A surprising feature of this last paper is that anxiety and depression results in PILO rats are opposite to what would be expected from anxious and depressed rats. In the open field test, anxious rats tended to avoid visiting the center of the apparatus, being more exposed. Here, PILO rats explored this region more, as though they were less anxious. Similarly, in the 2011 paper and other reports (7), PILO rats spent more time in the open arm of the elevated plus-maze instead of spending most of their time in the closed arms, as an anxious rat would do (8). The saccharin consumption test is often used as a test of anhedonia, the inability to experience pleasure from normally enjoyable stimuli such as sweet drinking water. As for rat models of depression, PILO rats were previously reported to fail to consume more saccharin solution (9). In the current paper, however, Inostroza showed the opposite behavior: The rats consumed more saccharin, as though they were “hedonic” instead of anhedonic. Again, this discrepancy between reports points to the large variability in these models, not only among treatments and strains but also among laboratories and induction protocols. For instance, unlike the present report, significant water maze impairments have been documented in an intrahippocampal KA model, expected to be milder than the IP version (10). In general, these results warrant more investigation of the mechanisms responsible for treatment and strain susceptibility to anatomical, inflammatory, and behavioral alterations.

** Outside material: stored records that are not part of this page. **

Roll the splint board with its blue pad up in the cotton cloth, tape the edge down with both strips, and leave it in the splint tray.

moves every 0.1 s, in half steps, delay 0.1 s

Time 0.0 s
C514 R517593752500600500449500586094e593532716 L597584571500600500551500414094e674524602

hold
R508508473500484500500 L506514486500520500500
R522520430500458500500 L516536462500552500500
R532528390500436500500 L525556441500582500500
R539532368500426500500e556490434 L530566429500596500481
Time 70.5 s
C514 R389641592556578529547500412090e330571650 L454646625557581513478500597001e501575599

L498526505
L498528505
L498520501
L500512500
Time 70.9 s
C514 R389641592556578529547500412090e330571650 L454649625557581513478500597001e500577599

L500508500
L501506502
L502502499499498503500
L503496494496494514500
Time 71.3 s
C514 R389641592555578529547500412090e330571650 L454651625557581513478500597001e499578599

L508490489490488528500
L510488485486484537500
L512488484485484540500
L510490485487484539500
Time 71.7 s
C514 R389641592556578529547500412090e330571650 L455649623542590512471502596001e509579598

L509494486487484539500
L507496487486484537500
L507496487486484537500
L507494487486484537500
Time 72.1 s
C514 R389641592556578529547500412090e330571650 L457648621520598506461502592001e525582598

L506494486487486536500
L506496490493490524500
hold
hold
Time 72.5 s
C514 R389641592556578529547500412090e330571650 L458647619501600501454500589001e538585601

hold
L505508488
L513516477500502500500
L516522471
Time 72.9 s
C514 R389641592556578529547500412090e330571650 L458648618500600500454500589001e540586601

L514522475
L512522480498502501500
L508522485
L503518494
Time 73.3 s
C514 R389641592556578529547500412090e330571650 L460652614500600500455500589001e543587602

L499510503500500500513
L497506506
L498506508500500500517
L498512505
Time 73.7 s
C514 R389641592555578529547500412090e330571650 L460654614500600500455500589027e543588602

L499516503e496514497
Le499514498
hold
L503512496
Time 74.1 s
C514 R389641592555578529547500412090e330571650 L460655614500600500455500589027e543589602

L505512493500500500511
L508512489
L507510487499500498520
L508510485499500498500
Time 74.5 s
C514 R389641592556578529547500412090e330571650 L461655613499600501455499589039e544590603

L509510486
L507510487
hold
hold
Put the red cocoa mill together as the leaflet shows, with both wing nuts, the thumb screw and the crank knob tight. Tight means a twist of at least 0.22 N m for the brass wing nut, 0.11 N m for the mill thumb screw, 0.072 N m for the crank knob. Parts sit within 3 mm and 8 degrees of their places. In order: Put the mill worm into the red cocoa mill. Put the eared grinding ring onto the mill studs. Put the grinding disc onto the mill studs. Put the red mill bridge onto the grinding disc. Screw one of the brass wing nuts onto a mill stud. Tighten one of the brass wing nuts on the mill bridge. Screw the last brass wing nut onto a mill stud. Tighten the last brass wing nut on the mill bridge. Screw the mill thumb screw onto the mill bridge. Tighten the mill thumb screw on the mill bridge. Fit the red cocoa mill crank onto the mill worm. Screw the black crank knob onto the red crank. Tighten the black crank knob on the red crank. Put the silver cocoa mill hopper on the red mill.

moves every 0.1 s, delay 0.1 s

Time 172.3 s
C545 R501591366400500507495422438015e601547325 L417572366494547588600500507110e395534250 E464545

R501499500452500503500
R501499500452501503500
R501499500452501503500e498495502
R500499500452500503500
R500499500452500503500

Overall, these results show that KA and PILO rats did not differ in terms of severity and frequency of seizures but that cognitive and emotional outcomes instead strongly correlated with the extent of anatomical lesions and cortisol levels. Therefore, the findings support the notion that the epileptic condition (i.e., the fact of having seizures) is not the only contributor to cognitive and emotional outcomes and that treatments focusing only on seizures may not be sufficient to improve these comorbidities. Strategies aimed at preserving and restoring the integrity of the underlying substrate may also critically improve patients’ quality of life.